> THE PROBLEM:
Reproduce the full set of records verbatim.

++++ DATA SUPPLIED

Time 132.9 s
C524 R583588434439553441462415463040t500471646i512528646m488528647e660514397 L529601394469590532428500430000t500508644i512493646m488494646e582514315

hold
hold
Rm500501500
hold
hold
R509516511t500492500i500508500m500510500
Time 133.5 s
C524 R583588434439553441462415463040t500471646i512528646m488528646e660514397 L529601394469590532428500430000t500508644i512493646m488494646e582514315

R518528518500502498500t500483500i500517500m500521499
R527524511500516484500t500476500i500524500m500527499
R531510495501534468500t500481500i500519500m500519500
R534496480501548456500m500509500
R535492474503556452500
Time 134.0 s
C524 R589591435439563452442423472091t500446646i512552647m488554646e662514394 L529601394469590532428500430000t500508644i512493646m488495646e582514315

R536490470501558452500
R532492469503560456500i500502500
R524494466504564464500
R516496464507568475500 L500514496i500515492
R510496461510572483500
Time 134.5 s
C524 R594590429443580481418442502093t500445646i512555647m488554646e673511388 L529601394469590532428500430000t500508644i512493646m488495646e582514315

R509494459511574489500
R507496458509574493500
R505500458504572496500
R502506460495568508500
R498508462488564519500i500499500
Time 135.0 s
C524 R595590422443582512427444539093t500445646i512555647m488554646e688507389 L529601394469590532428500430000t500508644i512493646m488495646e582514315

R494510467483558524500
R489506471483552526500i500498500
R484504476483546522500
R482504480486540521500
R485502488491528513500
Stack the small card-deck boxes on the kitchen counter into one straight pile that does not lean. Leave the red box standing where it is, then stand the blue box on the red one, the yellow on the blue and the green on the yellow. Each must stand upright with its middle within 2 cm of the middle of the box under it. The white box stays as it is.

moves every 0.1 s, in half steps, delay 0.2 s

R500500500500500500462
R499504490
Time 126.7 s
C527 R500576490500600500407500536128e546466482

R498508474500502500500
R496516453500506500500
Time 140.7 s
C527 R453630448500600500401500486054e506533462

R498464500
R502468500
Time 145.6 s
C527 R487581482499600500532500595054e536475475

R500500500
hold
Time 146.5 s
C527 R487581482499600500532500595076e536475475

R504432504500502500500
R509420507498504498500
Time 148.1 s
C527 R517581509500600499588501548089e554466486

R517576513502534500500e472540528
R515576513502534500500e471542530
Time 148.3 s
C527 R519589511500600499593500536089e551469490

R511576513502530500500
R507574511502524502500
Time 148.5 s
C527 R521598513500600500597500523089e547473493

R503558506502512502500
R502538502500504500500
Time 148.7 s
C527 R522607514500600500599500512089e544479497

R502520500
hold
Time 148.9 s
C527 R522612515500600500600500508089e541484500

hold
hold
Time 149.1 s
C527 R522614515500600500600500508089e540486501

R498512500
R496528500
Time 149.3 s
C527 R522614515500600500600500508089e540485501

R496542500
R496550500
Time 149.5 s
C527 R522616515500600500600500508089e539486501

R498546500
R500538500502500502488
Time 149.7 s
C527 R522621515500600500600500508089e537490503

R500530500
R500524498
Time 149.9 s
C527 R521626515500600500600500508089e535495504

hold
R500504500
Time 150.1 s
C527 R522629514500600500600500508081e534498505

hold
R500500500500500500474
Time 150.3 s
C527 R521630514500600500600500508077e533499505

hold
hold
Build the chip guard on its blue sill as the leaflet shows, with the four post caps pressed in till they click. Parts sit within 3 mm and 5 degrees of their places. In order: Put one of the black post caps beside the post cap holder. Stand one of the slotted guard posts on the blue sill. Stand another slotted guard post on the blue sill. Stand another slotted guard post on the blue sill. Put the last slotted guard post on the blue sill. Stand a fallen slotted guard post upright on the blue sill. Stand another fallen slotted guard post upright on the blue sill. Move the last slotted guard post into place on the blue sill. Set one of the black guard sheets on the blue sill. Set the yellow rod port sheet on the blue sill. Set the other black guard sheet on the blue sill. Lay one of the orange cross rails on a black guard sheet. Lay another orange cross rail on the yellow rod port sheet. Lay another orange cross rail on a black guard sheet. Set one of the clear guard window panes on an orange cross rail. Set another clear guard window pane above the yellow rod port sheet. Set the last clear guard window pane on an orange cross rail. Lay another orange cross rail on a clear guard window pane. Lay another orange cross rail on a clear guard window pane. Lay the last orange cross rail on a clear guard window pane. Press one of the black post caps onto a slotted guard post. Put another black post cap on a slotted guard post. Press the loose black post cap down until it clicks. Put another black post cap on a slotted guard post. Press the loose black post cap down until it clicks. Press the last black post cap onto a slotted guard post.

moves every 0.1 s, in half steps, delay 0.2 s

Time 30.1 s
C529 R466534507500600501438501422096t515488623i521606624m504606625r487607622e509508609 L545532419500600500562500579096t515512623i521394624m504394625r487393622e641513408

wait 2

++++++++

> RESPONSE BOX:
Time 132.9 s
C524 R583588434439553441462415463040t500471646i512528646m488528647e660514397 L529601394469590532428500430000t500508644i512493646m488494646e582514315

hold
hold
Rm500501500
hold
hold
R509516511t500492500i500508500m500510500
Time 133.5 s
C524 R583588434439553441462415463040t500471646i512528646m488528646e660514397 L529601394469590532428500430000t500508644i512493646m488494646e582514315

R518528518500502498500t500483500i500517500m500521499
R527524511500516484500t500476500i500524500m500527499
R531510495501534468500t500481500i500519500m500519500
R534496480501548456500m500509500
R535492474503556452500
Time 134.0 s
C524 R589591435439563452442423472091t500446646i512552647m488554646e662514394 L529601394469590532428500430000t500508644i512493646m488495646e582514315

R536490470501558452500
R532492469503560456500i500502500
R524494466504564464500
R516496464507568475500 L500514496i500515492
R510496461510572483500
Time 134.5 s
C524 R594590429443580481418442502093t500445646i512555647m488554646e673511388 L529601394469590532428500430000t500508644i512493646m488495646e582514315

R509494459511574489500
R507496458509574493500
R505500458504572496500
R502506460495568508500
R498508462488564519500i500499500
Time 135.0 s
C524 R595590422443582512427444539093t500445646i512555647m488554646e688507389 L529601394469590532428500430000t500508644i512493646m488495646e582514315

R494510467483558524500
R489506471483552526500i500498500
R484504476483546522500
R482504480486540521500
R485502488491528513500
Stack the small card-deck boxes on the kitchen counter into one straight pile that does not lean. Leave the red box standing where it is, then stand the blue box on the red one, the yellow on the blue and the green on the yellow. Each must stand upright with its middle within 2 cm of the middle of the box under it. The white box stays as it is.

moves every 0.1 s, in half steps, delay 0.2 s

R500500500500500500462
R499504490
Time 126.7 s
C527 R500576490500600500407500536128e546466482

R498508474500502500500
R496516453500506500500
Time 140.7 s
C527 R453630448500600500401500486054e506533462

R498464500
R502468500
Time 145.6 s
C527 R487581482499600500532500595054e536475475

R500500500
hold
Time 146.5 s
C527 R487581482499600500532500595076e536475475

R504432504500502500500
R509420507498504498500
Time 148.1 s
C527 R517581509500600499588501548089e554466486

R517576513502534500500e472540528
R515576513502534500500e471542530
Time 148.3 s
C527 R519589511500600499593500536089e551469490

R511576513502530500500
R507574511502524502500
Time 148.5 s
C527 R521598513500600500597500523089e547473493

R503558506502512502500
R502538502500504500500
Time 148.7 s
C527 R522607514500600500599500512089e544479497

R502520500
hold
Time 148.9 s
C527 R522612515500600500600500508089e541484500

hold
hold
Time 149.1 s
C527 R522614515500600500600500508089e540486501

R498512500
R496528500
Time 149.3 s
C527 R522614515500600500600500508089e540485501

R496542500
R496550500
Time 149.5 s
C527 R522616515500600500600500508089e539486501

R498546500
R500538500502500502488
Time 149.7 s
C527 R522621515500600500600500508089e537490503

R500530500
R500524498
Time 149.9 s
C527 R521626515500600500600500508089e535495504

hold
R500504500
Time 150.1 s
C527 R522629514500600500600500508081e534498505

hold
R500500500500500500474
Time 150.3 s
C527 R521630514500600500600500508077e533499505

hold
hold
Build the chip guard on its blue sill as the leaflet shows, with the four post caps pressed in till they click. Parts sit within 3 mm and 5 degrees of their places. In order: Put one of the black post caps beside the post cap holder. Stand one of the slotted guard posts on the blue sill. Stand another slotted guard post on the blue sill. Stand another slotted guard post on the blue sill. Put the last slotted guard post on the blue sill. Stand a fallen slotted guard post upright on the blue sill. Stand another fallen slotted guard post upright on the blue sill. Move the last slotted guard post into place on the blue sill. Set one of the black guard sheets on the blue sill. Set the yellow rod port sheet on the blue sill. Set the other black guard sheet on the blue sill. Lay one of the orange cross rails on a black guard sheet. Lay another orange cross rail on the yellow rod port sheet. Lay another orange cross rail on a black guard sheet. Set one of the clear guard window panes on an orange cross rail. Set another clear guard window pane above the yellow rod port sheet. Set the last clear guard window pane on an orange cross rail. Lay another orange cross rail on a clear guard window pane. Lay another orange cross rail on a clear guard window pane. Lay the last orange cross rail on a clear guard window pane. Press one of the black post caps onto a slotted guard post. Put another black post cap on a slotted guard post. Press the loose black post cap down until it clicks. Put another black post cap on a slotted guard post. Press the loose black post cap down until it clicks. Press the last black post cap onto a slotted guard post.

moves every 0.1 s, in half steps, delay 0.2 s

Time 30.1 s
C529 R466534507500600501438501422096t515488623i521606624m504606625r487607622e509508609 L545532419500600500562500579096t515512623i521394624m504394625r487393622e641513408

wait 2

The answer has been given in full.